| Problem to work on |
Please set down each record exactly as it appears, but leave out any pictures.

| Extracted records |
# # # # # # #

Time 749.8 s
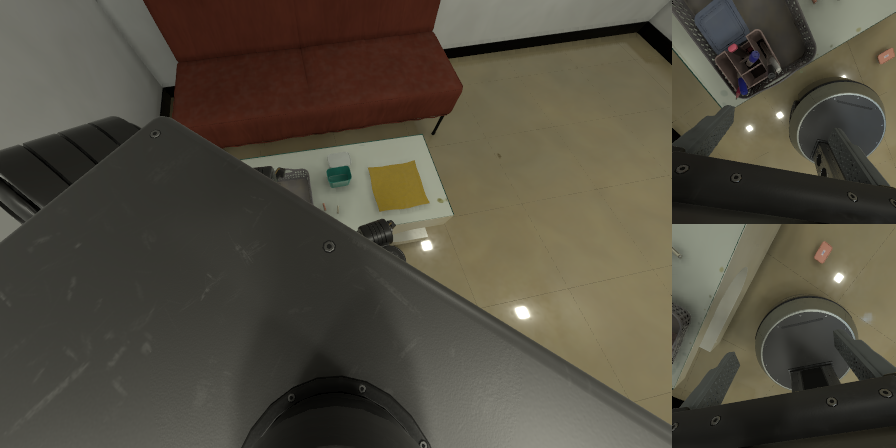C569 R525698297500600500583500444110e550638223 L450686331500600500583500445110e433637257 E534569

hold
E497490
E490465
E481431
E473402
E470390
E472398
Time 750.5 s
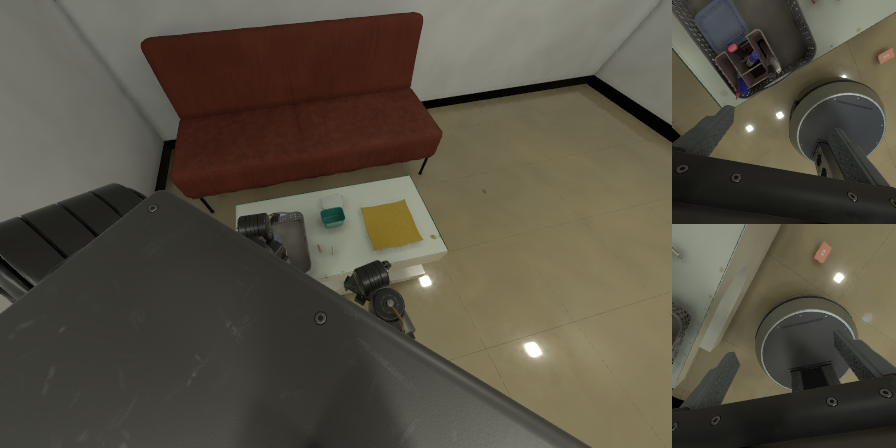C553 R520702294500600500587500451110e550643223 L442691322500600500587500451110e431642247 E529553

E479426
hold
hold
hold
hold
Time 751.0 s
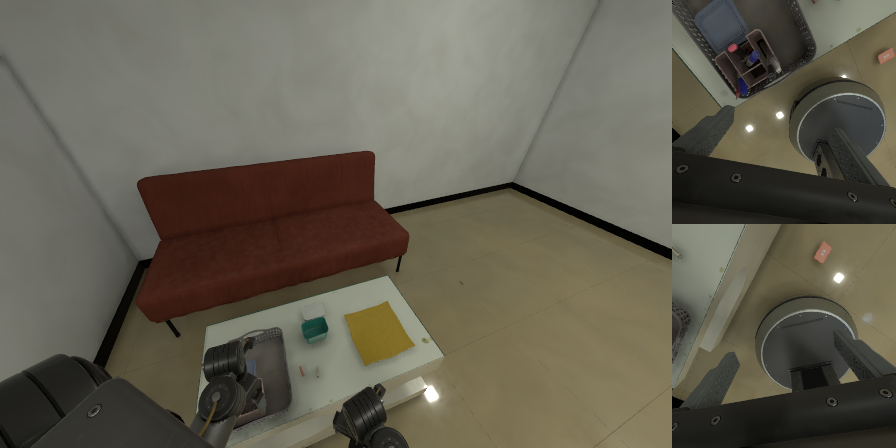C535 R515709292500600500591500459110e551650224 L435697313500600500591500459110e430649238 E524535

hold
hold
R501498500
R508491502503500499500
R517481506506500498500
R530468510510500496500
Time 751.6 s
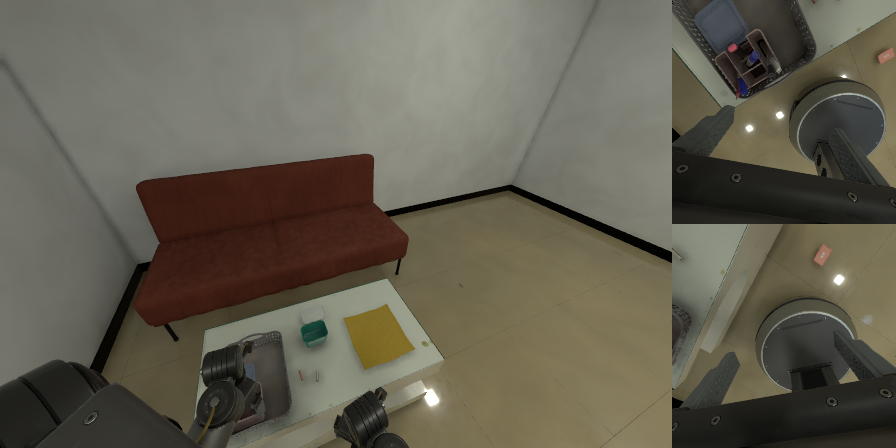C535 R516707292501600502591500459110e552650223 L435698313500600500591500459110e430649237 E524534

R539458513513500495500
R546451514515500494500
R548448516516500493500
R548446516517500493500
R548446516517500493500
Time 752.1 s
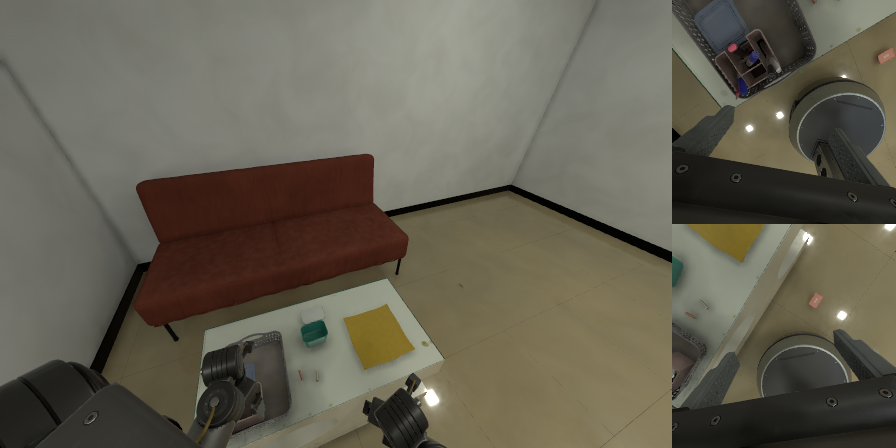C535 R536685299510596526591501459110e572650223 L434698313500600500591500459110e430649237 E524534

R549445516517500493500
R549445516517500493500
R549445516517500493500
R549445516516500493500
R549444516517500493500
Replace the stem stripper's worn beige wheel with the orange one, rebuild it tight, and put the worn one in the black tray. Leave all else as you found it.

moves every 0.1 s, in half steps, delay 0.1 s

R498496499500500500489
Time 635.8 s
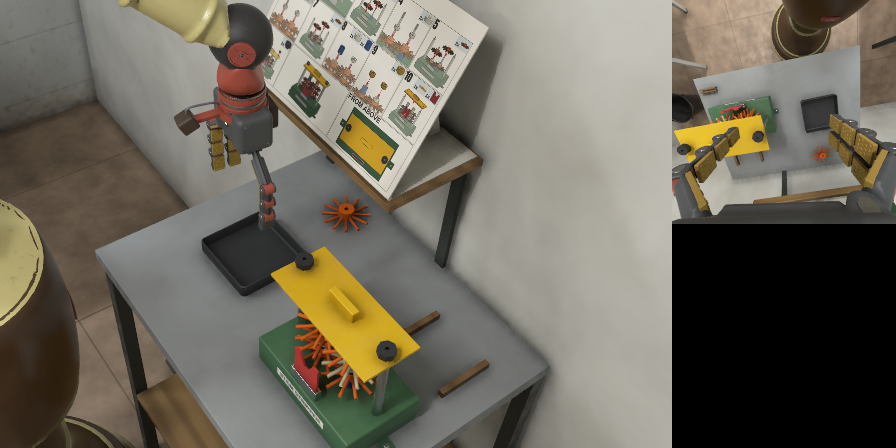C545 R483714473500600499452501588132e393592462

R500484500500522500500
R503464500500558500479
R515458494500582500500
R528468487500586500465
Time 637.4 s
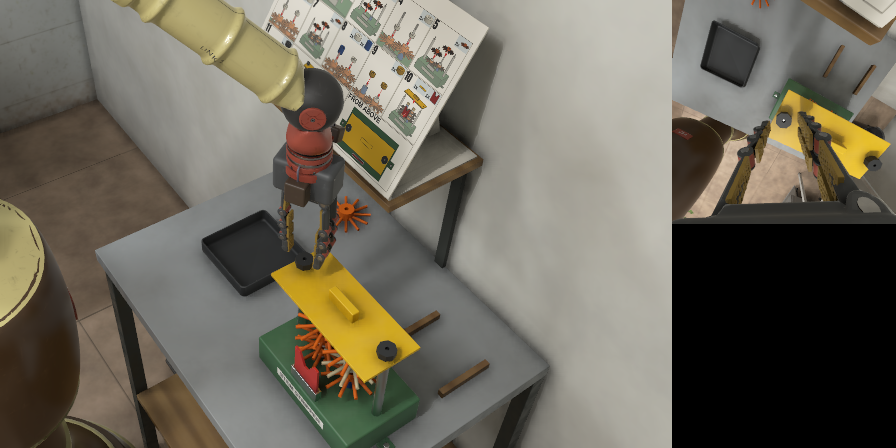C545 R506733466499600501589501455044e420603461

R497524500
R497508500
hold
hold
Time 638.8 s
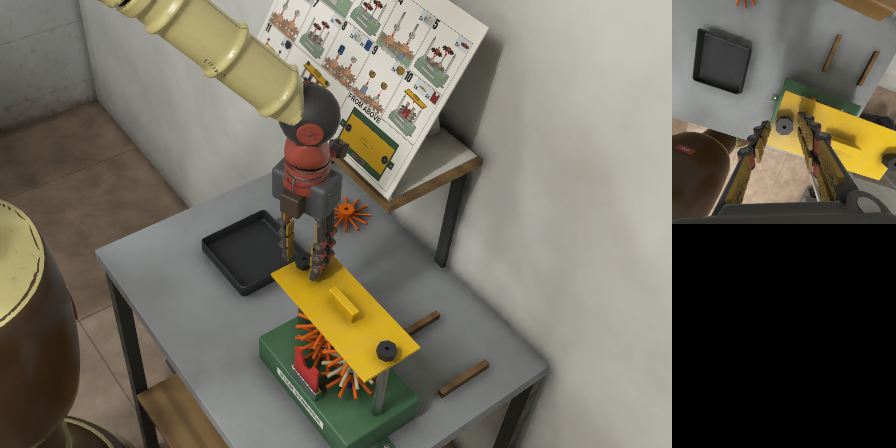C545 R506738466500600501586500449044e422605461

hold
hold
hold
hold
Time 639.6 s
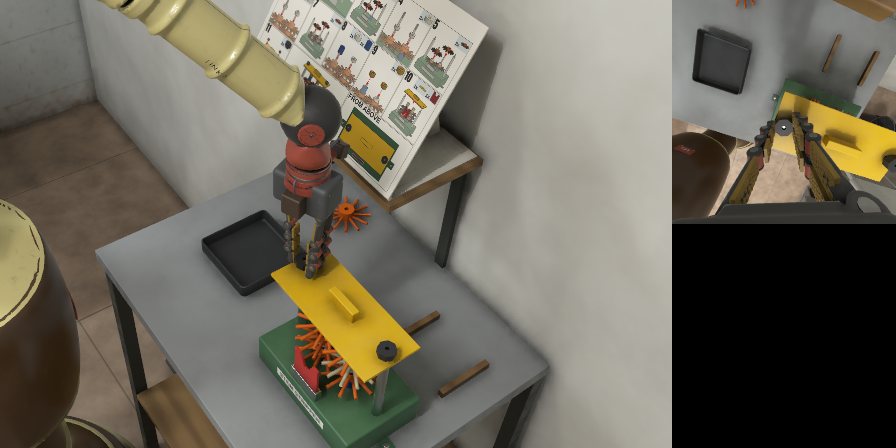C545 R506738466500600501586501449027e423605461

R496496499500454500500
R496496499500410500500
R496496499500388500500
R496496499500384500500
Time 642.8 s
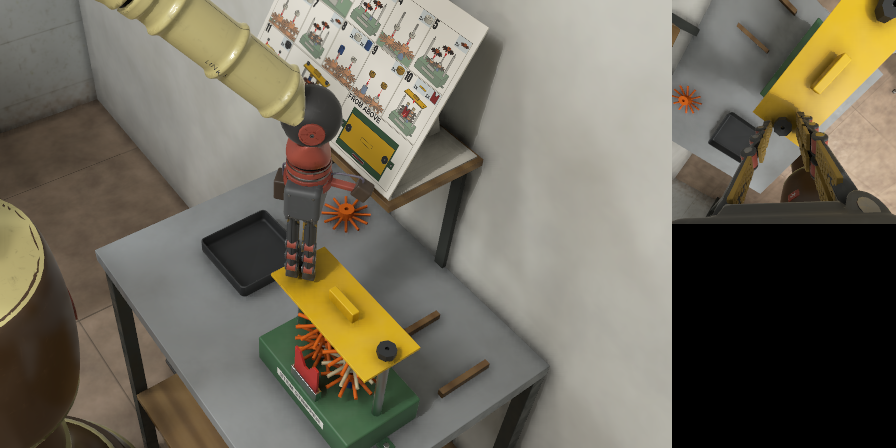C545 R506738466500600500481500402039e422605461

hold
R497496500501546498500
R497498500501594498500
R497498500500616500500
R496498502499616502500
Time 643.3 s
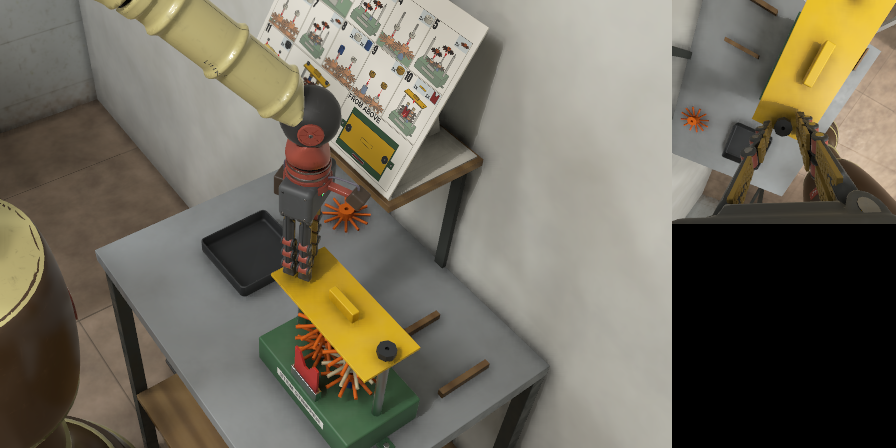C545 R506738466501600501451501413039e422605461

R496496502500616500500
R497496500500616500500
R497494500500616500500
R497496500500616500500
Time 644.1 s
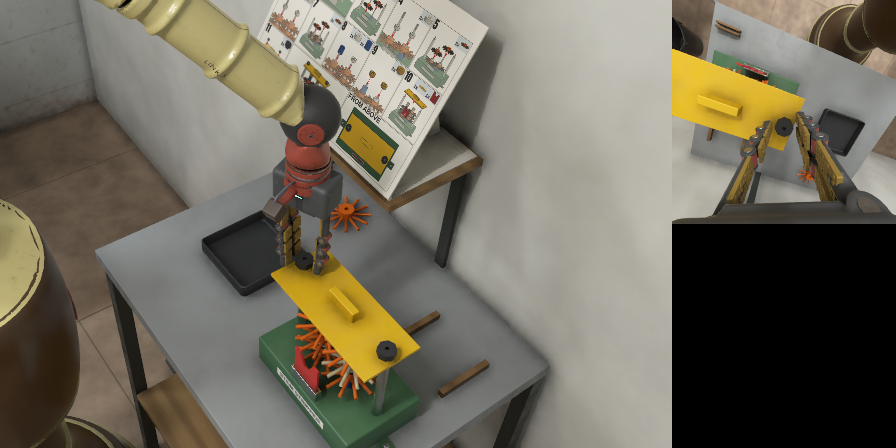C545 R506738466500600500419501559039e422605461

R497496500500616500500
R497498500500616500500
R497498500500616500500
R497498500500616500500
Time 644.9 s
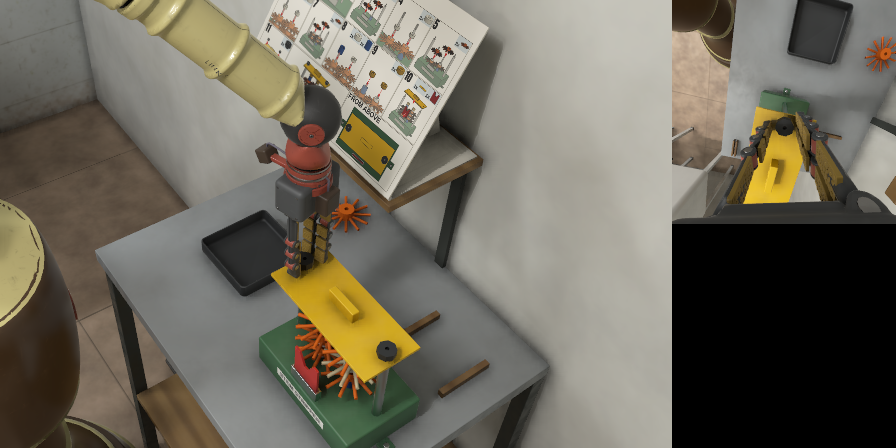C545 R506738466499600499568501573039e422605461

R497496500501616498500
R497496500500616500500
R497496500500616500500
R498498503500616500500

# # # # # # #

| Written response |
Time 749.8 s
C569 R525698297500600500583500444110e550638223 L450686331500600500583500445110e433637257 E534569

hold
E497490
E490465
E481431
E473402
E470390
E472398
Time 750.5 s
C553 R520702294500600500587500451110e550643223 L442691322500600500587500451110e431642247 E529553

E479426
hold
hold
hold
hold
Time 751.0 s
C535 R515709292500600500591500459110e551650224 L435697313500600500591500459110e430649238 E524535

hold
hold
R501498500
R508491502503500499500
R517481506506500498500
R530468510510500496500
Time 751.6 s
C535 R516707292501600502591500459110e552650223 L435698313500600500591500459110e430649237 E524534

R539458513513500495500
R546451514515500494500
R548448516516500493500
R548446516517500493500
R548446516517500493500
Time 752.1 s
C535 R536685299510596526591501459110e572650223 L434698313500600500591500459110e430649237 E524534

R549445516517500493500
R549445516517500493500
R549445516517500493500
R549445516516500493500
R549444516517500493500
Replace the stem stripper's worn beige wheel with the orange one, rebuild it tight, and put the worn one in the black tray. Leave all else as you found it.

moves every 0.1 s, in half steps, delay 0.1 s

R498496499500500500489
Time 635.8 s
C545 R483714473500600499452501588132e393592462

R500484500500522500500
R503464500500558500479
R515458494500582500500
R528468487500586500465
Time 637.4 s
C545 R506733466499600501589501455044e420603461

R497524500
R497508500
hold
hold
Time 638.8 s
C545 R506738466500600501586500449044e422605461

hold
hold
hold
hold
Time 639.6 s
C545 R506738466500600501586501449027e423605461

R496496499500454500500
R496496499500410500500
R496496499500388500500
R496496499500384500500
Time 642.8 s
C545 R506738466500600500481500402039e422605461

hold
R497496500501546498500
R497498500501594498500
R497498500500616500500
R496498502499616502500
Time 643.3 s
C545 R506738466501600501451501413039e422605461

R496496502500616500500
R497496500500616500500
R497494500500616500500
R497496500500616500500
Time 644.1 s
C545 R506738466500600500419501559039e422605461

R497496500500616500500
R497498500500616500500
R497498500500616500500
R497498500500616500500
Time 644.9 s
C545 R506738466499600499568501573039e422605461

R497496500501616498500
R497496500500616500500
R497496500500616500500
R498498503500616500500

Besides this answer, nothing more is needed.